Plains Village

Settlements reflecting a semi sedentary lifeway involving horticulture appear about AD 1000 and spread rapidly along major waterways - the Big and Little Sioux Rivers, the James River and the Missouri River.

Archeologists call these horticultural villages the Plains Village pattern, and see influences or actual movements of peoples from the Mississippian traditions of the south and east.

The Great Oasis culture is an important local group reflecting incipient horticulture in the Sioux Falls vicinity. The Heath Site, a Great Oasis village, is located just a few miles to the south in Lincoln County, while another site lies adjacent to the Split Rock Creek mounds.

Slightly later villages include the fortified Brandon Village near Brandon, the Lauer Village in the vicinity of the Minnehaha Country Club, and Sherman Park Village reported to be in the area of the Great Plains Zoo. These villagers, whom archeologists term the Initial Middle Missouri variant, brought improved corn varieties, new storage methods, earthlodge houses, and a complex social organization. Bison, however, continued to be a very significant resource for meat, hides, and Bison bones were shaped into tools such as scapula hoes.
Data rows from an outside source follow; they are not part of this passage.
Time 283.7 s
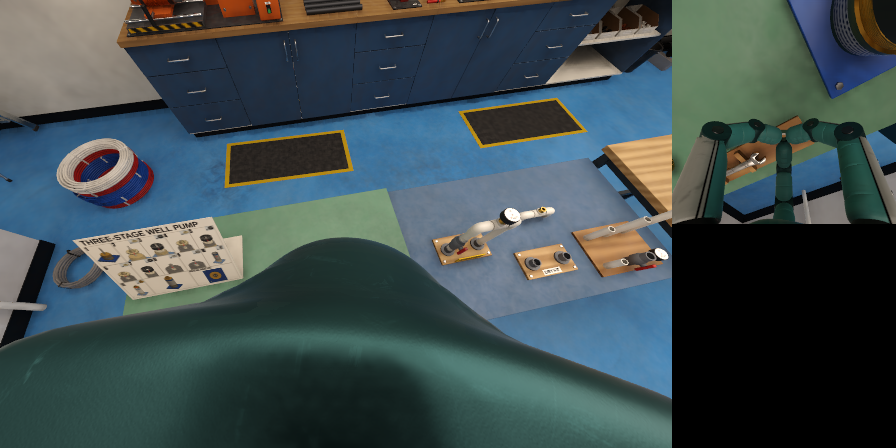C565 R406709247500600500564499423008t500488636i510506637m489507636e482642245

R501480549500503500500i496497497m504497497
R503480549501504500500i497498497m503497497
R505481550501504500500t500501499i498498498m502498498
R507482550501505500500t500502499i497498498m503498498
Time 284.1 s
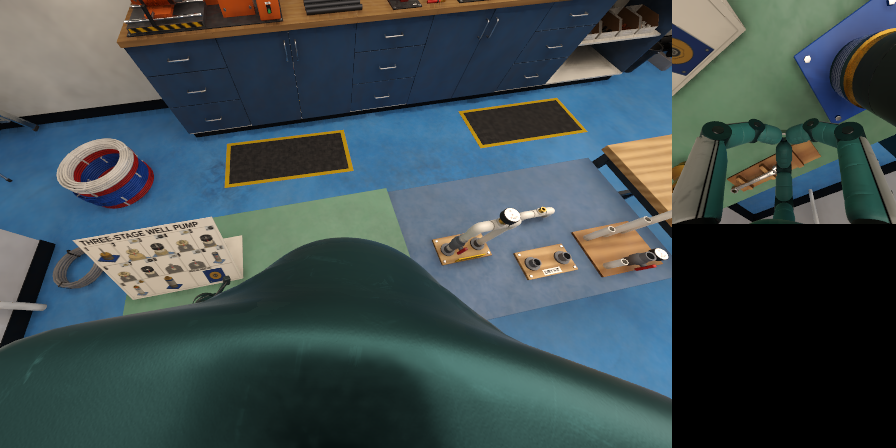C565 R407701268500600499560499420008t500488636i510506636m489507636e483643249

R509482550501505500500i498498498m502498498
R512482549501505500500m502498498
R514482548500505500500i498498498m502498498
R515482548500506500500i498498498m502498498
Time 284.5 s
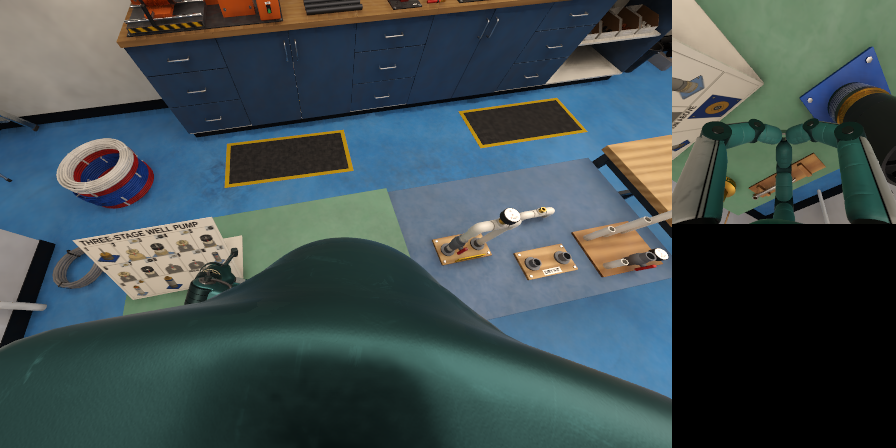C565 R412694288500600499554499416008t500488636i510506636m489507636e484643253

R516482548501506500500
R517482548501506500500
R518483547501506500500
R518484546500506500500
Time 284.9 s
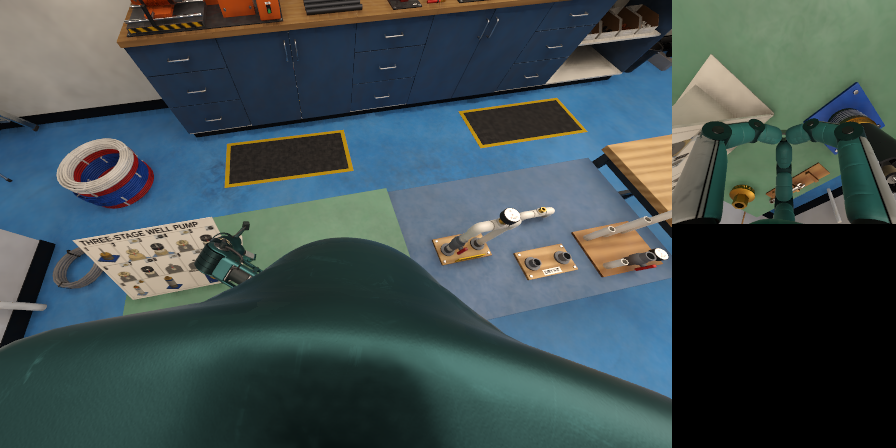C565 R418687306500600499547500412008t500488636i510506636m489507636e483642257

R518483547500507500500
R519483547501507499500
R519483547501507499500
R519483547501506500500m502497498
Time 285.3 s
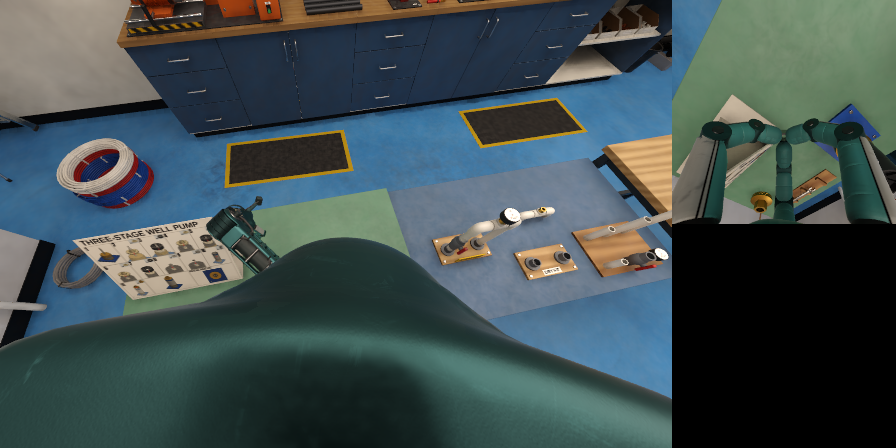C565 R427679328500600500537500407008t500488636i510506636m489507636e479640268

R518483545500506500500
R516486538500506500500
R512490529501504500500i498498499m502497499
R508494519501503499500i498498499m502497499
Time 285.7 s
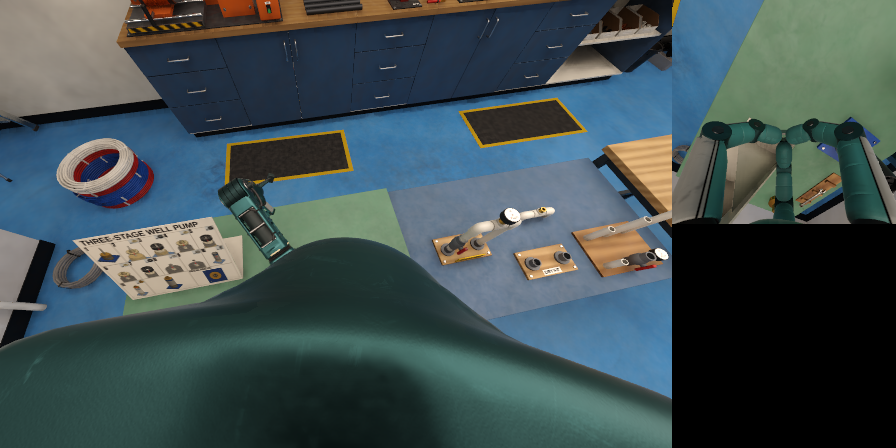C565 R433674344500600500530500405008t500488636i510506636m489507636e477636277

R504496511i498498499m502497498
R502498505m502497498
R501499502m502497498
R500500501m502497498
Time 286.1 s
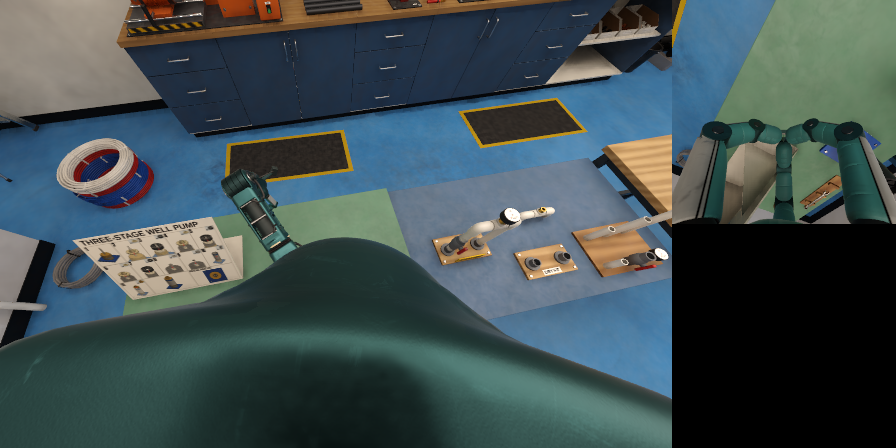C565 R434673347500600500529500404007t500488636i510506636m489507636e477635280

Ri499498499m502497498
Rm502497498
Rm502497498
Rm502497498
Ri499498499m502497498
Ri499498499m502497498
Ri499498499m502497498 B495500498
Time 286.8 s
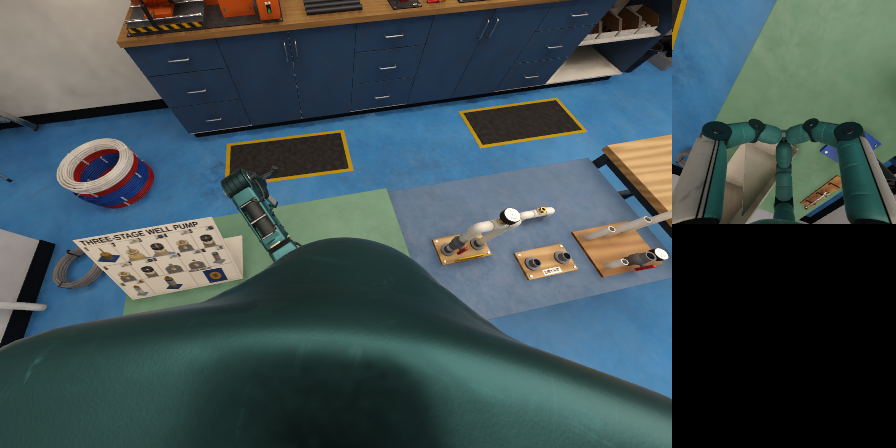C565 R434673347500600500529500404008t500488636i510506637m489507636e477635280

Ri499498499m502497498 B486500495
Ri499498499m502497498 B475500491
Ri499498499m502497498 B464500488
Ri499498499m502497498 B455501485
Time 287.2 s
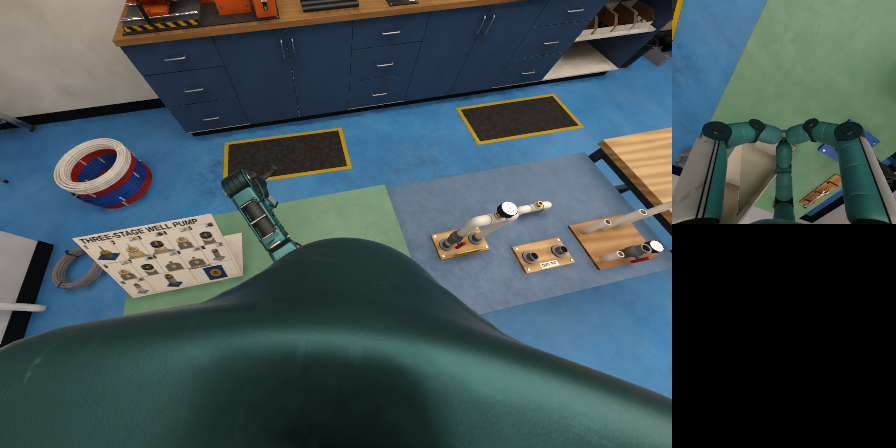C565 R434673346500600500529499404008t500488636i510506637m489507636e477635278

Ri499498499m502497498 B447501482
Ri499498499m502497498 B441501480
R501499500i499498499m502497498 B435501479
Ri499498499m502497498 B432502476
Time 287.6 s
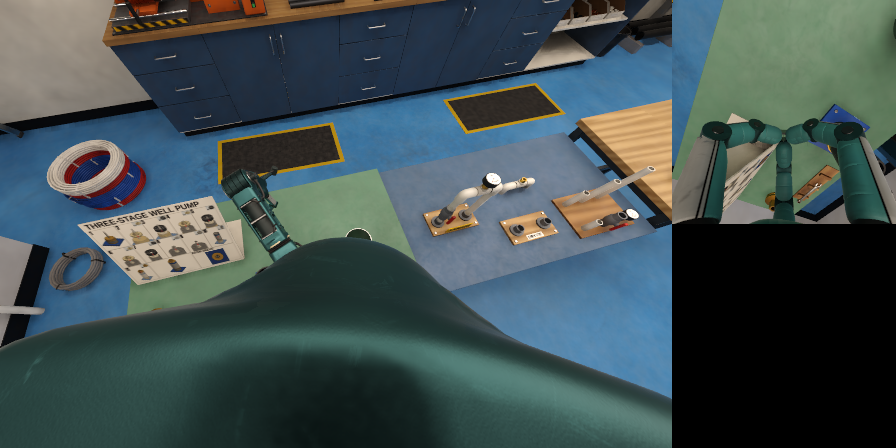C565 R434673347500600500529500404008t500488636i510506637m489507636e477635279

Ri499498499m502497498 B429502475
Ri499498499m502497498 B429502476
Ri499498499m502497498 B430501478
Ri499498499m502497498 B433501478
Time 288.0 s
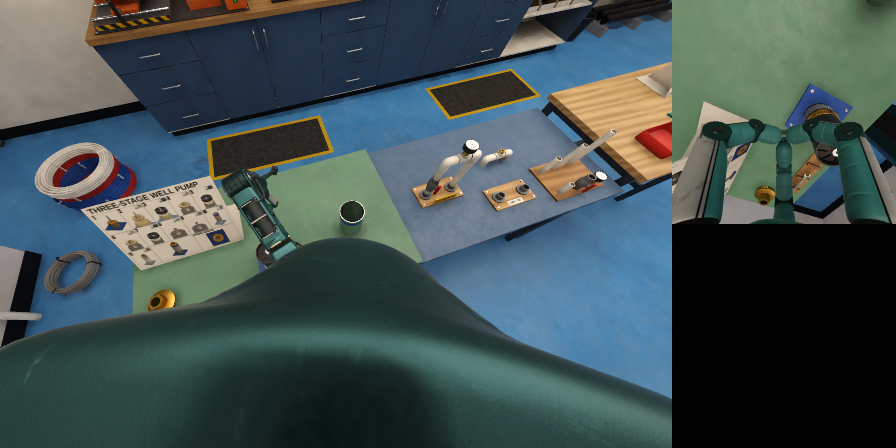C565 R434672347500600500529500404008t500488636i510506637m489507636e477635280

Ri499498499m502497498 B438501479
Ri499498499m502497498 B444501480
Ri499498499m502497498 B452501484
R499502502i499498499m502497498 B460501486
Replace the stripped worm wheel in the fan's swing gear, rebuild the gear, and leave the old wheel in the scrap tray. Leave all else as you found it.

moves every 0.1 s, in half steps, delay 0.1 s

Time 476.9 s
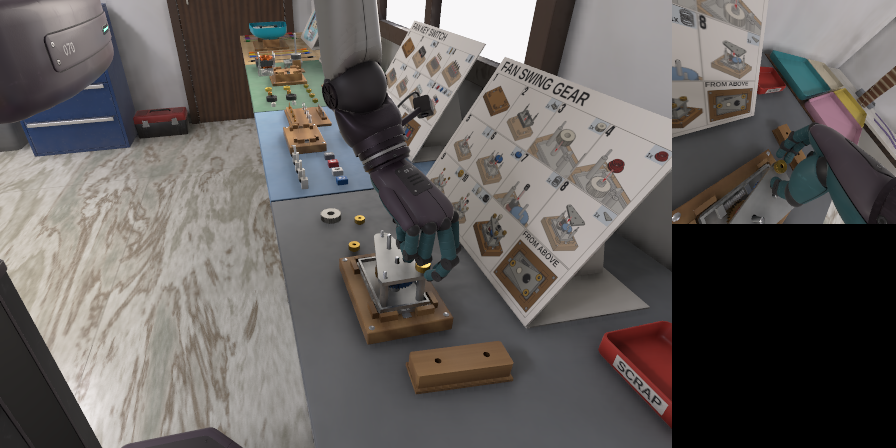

The Mitchell Prehistoric Indian Village located 70 miles west of Sioux Falls, is an interpreted Initial Middle Missouri site (click here for plan of one of the excavated lodges; and here for an overall plan of the excavations at the Mitchell site), and the recently constructed Archeodome serves as a window into the world of the archeologist. Archeologists continue to research the relationships between these Plains Village groups and the historic cultures of the Mandan, Hidatsa and Arikara.